After the whole scheme is unraveled and Michael sees what an absolute lunatic his girlfriend is, she is likewise shipped off to the same mental hospital her mother spent so much of her life in. At the end, Lucy tells Bill and Emily that she is going back to the asylum willingly too, so that she can finally be there for her daughter the way she never was before.

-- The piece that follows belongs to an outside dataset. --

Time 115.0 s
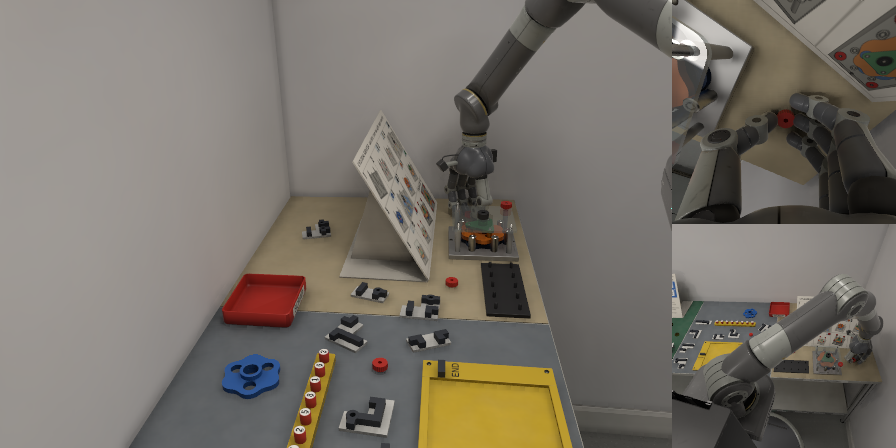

As I said, this was a solid little horror film, not at all as melodramatic or cheesy as I was expecting from a William Castle movie starring Joan Crawford. The acting was great all around, and the story had a real heart to it, particularly in Joan Crawford’s performance as Lucy and the way she played against Diane Baker as Carol. If I had one slight criticism, it would be that it was pretty obvious that Carol was the killer very early on in the movie (I figured it out right as Carol became insistent about dressing her mother up in her young-style clothes and showing her the bracelets), but it was still an entertaining watch in spite of that.
If you’re interested in horror films from this era and want to see something that was inspired by Psycho but has its own slightly lower-rent charm, then Strait-Jacket might be your cup of tea. Come to think of it, it would make a great double feature with Francis Ford Coppola’s first film, Dementia 13, another low-budget Psycho homage featuring an axe murderer (though produced by Roger Corman instead of William Castle).